On the other hand, though, because there are “many” cards in PSA 9 or 10 condition, the question of “does it make sense” to grade this card comes into play more and more.

It’s at this point you should become familiar with “pop” or population count from PSA and other graders. The “population” of a graded card tells us how many cards of a specific type have been graded. From this information, we can also see how many of a particular grade exist.

Knowing that 5,000 of a particular card have already been graded is a good sign that grading your copy might not provide much of any value.

Let’s look at a “today” example. We know that Adley Rutschman was one of the hottest names in 2023 Topps Series 1 which was released in late February. So if I wanted to check out how many of his rookie cards have been graded by PSA, I’ll head to the PSA Pop Report and will search by player name, category, or set.

Here you can see all of the 2023 Topps sets. If I wanted to check Adley Rutschman’s flagship rookie card, I’ll click into “Topps.” Through this link I can see that card #250 has been graded 1,025 times. 702 of those resulted in a PSA 10 and another 268 in a PSA 9. That’s a lot of cards for a couple of months’ time span.

What does this mean for value? The lowest-priced copy of that card is available on eBay for $49.99 plus shipping. Thus, if I were to get that card graded with the expectations of selling it right now, I’d probably need to list it for lower than $49.99.

And this is assuming your card receives a 10 from PSA. If it were to receive a 9, the lowest-priced card is $28.99. 

And here lies the challenge—is this worth it? If you’re part of the PSA Collector’s Club, you can submit for as low as $19/card, but must submit a bulk 20-card order. If you didn’t want to grade in bulk, the next-best option is $25 per card, which is where it gets interesting. Does it make sense to pay $25 (plus shipping etc.) for grading, and wait 65 days for a card to be graded? If you get a 10, it seems to be worth it—but a 9, not so much!

So, you can see in this modern card scenario, you’ll not only want to be examining the condition to see if grading is worth it, but also what the population counts look like, and what the current sales data is telling you. 

Vintage Cards

Now, it’s not to say condition doesn’t mater with vintage cards, but rather it could be very well “worth it” to grade vintage cards even if the highest grade you’d expect for a card was only a PSA 8 or even well lower.

Again, it all depends, but the idea is that vintage cards are of course older, and there are fewer in circulation. So, given that those cards that are out there might have been handled by multiple people, their condition is thought of to be generally worse. Thus, even if you had could only be a PSA 7 or 8 of a vintage card, it could still be worth it.

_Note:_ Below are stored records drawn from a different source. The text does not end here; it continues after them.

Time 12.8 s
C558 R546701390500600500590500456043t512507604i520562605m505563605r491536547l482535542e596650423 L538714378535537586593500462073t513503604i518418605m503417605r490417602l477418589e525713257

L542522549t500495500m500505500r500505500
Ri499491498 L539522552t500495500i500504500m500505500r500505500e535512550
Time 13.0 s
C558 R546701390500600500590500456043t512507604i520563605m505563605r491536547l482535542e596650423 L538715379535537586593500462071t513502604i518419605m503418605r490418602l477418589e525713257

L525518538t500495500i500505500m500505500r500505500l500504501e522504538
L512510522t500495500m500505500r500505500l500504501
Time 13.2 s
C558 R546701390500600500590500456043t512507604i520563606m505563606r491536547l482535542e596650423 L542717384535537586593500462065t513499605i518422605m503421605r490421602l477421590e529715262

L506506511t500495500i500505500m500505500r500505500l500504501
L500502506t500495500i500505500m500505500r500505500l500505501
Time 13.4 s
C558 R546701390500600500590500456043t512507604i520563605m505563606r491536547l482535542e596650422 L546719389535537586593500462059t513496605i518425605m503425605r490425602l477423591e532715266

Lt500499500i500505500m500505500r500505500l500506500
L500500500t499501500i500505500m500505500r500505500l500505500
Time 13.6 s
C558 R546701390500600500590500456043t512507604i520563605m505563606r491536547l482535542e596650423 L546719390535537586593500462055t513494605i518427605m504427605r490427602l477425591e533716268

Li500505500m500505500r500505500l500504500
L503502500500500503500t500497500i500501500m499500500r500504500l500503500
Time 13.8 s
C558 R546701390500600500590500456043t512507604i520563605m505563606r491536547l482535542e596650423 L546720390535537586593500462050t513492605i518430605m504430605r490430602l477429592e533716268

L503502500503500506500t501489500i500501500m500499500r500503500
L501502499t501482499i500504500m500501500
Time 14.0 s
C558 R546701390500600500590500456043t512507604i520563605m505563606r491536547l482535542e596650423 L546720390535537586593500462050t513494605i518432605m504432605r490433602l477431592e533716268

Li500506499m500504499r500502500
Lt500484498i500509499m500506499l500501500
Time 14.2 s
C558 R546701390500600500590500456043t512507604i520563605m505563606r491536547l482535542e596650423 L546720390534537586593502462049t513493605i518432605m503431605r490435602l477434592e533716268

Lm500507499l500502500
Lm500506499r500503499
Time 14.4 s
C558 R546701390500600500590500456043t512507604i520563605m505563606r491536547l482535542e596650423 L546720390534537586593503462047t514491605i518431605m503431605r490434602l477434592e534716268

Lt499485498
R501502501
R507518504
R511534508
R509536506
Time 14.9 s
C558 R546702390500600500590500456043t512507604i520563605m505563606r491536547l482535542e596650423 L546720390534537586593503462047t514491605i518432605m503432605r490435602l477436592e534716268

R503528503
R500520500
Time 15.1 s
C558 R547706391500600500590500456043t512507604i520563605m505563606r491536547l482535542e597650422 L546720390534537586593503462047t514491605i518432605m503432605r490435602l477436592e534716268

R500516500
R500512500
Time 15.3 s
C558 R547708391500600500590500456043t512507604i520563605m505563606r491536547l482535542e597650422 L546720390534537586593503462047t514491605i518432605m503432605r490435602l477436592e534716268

For example, while there have been over 3,600 1964 Topps Hank Aaron cards graded by PSA, there are only 8 PSA 10s (not to mention only 85 PSA 9s). Meaning, top grades are scarce! Here is a quick list of how certain grades translate to value:

  • PSA 7 $535.78 5/1/23
  • PSA 6 $450 4/26/23
  • PSA 5 $133.78 4/29/23

So at these prices, you can see why it still might make sense to pay $40-$75 to grade a vintage card like this if you have one that might get a PSA 5.

All in all, it’s important to take both condition and expected value into consideration when considering grading your cards and figuring out what might be worth it or not.